Secondary channel for long reads #157

sjackman · 2018-10-22T04:37:45Z

I'd like to add a parameter --long-fastq for use by porechop and unicycler. When porechop is used, it consumes the raw long reads, and its outputs is the input to the long_fastq secondary channel of unicycler. When porechop is not used, unicycler consumes the raw long reads. The behaviour that I want seems handled by set_secondary_inputs, but I'm not entirely sure from where or how to call this function. Could you please point me in the right direction?

flowcraft/flowcraft/generator/process.py

Lines 726 to 727 in 2173530

    
           def set_secondary_inputs(self, channel_dict): 
        
               """ Adds secondary inputs to the start of the pipeline.
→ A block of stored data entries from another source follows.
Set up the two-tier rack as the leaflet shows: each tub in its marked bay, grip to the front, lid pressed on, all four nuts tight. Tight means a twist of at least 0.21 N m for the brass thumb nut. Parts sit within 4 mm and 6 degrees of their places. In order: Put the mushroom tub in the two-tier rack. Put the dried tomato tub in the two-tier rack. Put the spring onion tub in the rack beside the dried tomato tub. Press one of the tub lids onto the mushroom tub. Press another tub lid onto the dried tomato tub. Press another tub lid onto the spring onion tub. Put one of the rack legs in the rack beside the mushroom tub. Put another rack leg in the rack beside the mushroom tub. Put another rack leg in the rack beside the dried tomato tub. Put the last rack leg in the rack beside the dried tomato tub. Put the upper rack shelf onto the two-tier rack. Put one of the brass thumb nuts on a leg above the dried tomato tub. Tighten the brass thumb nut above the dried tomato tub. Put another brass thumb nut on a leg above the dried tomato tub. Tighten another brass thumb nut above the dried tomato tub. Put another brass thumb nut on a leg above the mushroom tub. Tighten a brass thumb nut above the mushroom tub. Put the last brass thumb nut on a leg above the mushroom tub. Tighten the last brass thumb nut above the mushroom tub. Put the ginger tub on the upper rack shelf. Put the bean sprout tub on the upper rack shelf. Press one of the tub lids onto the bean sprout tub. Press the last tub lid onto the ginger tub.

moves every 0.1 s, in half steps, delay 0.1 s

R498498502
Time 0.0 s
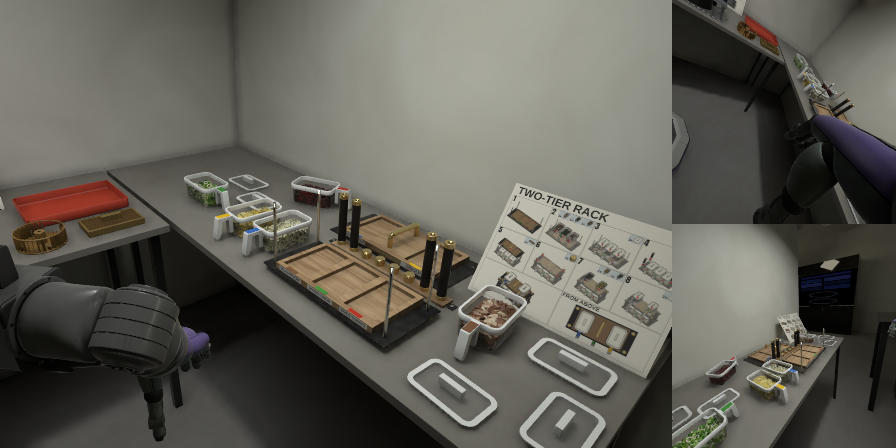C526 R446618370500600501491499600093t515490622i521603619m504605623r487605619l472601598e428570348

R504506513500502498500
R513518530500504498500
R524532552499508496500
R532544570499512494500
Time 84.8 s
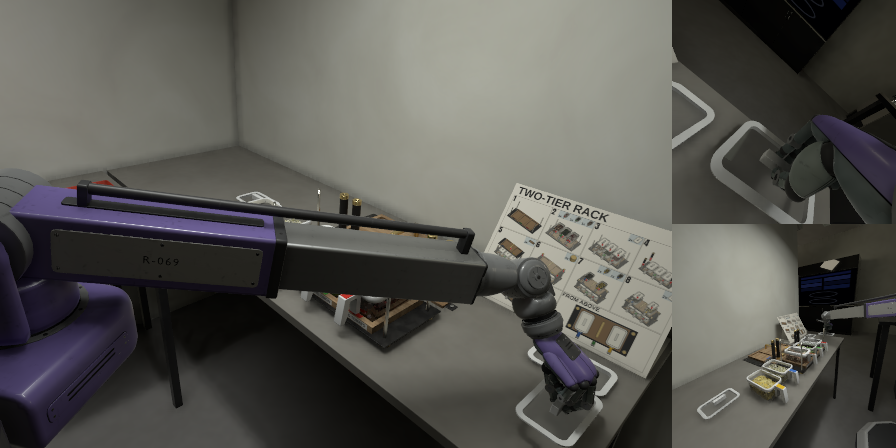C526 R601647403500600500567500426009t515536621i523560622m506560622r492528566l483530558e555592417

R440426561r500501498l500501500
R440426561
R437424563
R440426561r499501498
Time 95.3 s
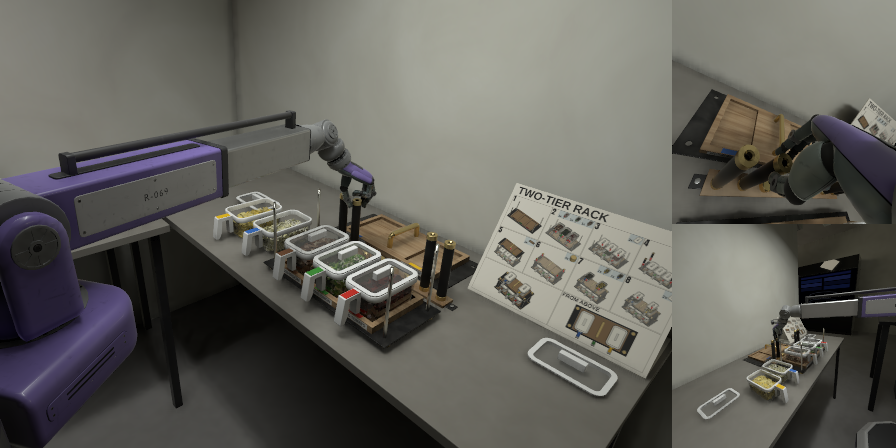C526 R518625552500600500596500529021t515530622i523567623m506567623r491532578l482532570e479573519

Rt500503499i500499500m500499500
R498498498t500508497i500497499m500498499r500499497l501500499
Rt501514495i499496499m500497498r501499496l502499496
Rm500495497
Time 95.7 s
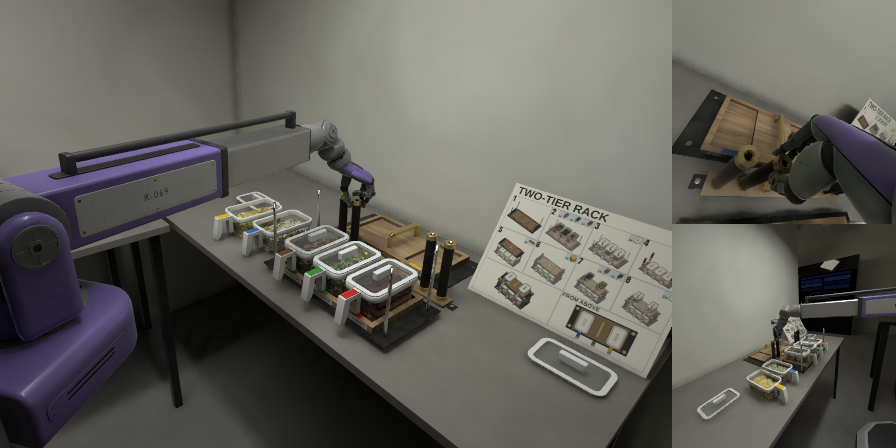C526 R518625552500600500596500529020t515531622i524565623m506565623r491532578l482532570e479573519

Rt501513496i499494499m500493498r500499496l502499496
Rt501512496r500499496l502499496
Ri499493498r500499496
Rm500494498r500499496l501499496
The text was updated successfully, but these errors were encountered:

ODiogoSilva · 2018-10-22T21:30:42Z

The secondary_inputs process directive has been deprecated in v1.2.1. Secondary inputs for a component can be provided via the parameters directive. These parameters can be used in the nextflow template to create channels in any way you see fit.

However, your case requires a bit more than just specifying parameters. In this case, what would be the expected behavior of unicycler when no long reads have been provided? Or when only long reads were provided? I'm assuming that the correct behavior would be for the unicycler component to evaluate the types of input it has and, depending on that, it either assembles only short reads, only long reads, or a mixture of both?

sjackman · 2018-10-22T22:08:42Z

Unicycler is able to assemble only short reads, only long reads, or a hybrid assembly of both short and long reads. Ideally the flowcraft component would be able to handle all three of these cases. To give a concrete example, I've opened PR #158 which is able to assemble only short reads, or a hybrid assembly of both short reads and long reads. It has two shortcomings.

It doesn't handle the case of only long reads.
It can only use raw long reads. How do I connect the output of Porechop into the --long_fastq input of Unicycler?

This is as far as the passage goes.